Chunks of the running time are dedicated to Frank (an endearingly grizzled Nick Offerman) and Sam (Kiersey Clemons) jamming at home. Frank has always wanted to start a band with Sam and Sam has always resisted. Without laboring the point, director and co-writer Brett Haley (who wrote the script with Marc Basch) tells that these are the moments that are special. They are not dramatically justified because they belong to a wider trajectory like the path to success or the pursuit of fame; they belong to themselves.

Director Richard Linklater made a similar point in his also excellent, more formulaic 2003 comedy School of Rock: that in music – as in life – the journey is more important than the outcome. While in Linklater’s film a tournament loomed in the background to test the characters’ mettle, in Haley’s it is the ailing state of Frank’s vinyl record store. Will this be the story of the business bouncing back or coming to an end?

Early in the piece a friendly customer, Leslie (Toni Collette) buys a record. We discover through conversation that she is Frank’s landlord. Soon later one of Frank’s pals, Dave (Ted Danson) joins him at a bar. We discover, again after conversation, that he is the bartender and the owner of the place. How we meet these characters reflects Haley’s priorities. They are people and not professions; what they mean in societal terms is less important than their significance in the life of the protagonist.

Hearts Beat Loud, warmly and unpretentiously shot by Eric Lin, exists in a world where people are still good to each other – but kindness, like selfishness, can be complicated. Frank is unsure how to respond to a generous offer from Leslie regarding his ailing business (kindness). Once a song recorded by Frank and Sam gets a good response on Spotify, Sam doesn’t know how to handle an inversion of the conventional dynamic – with dad encouraging daughter to delay her university studies so they can create music (selfishness, maybe) and daughter arguing the opposite.

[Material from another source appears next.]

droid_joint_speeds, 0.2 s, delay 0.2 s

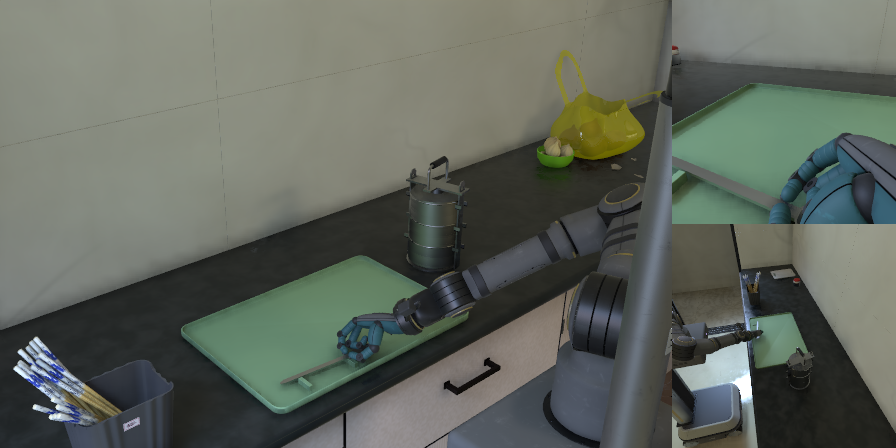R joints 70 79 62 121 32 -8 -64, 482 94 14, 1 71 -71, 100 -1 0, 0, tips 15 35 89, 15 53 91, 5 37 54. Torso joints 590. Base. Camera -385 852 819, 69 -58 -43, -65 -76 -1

What a delightful film. So enjoyable and so fulfilling. It is sweet without being syrupy; it is hopeful without making promises. Introduction of the aforementioned plot points – including the ailing business situation and Frank and Sam’s song on Spotify – suggest the story will run in certain directions. But the director pulls us towards different and unexpected outcomes. Haley finds ways to return to his core messages: that even public performances are personal; that everybody has a song to sing; that creating is better than completing.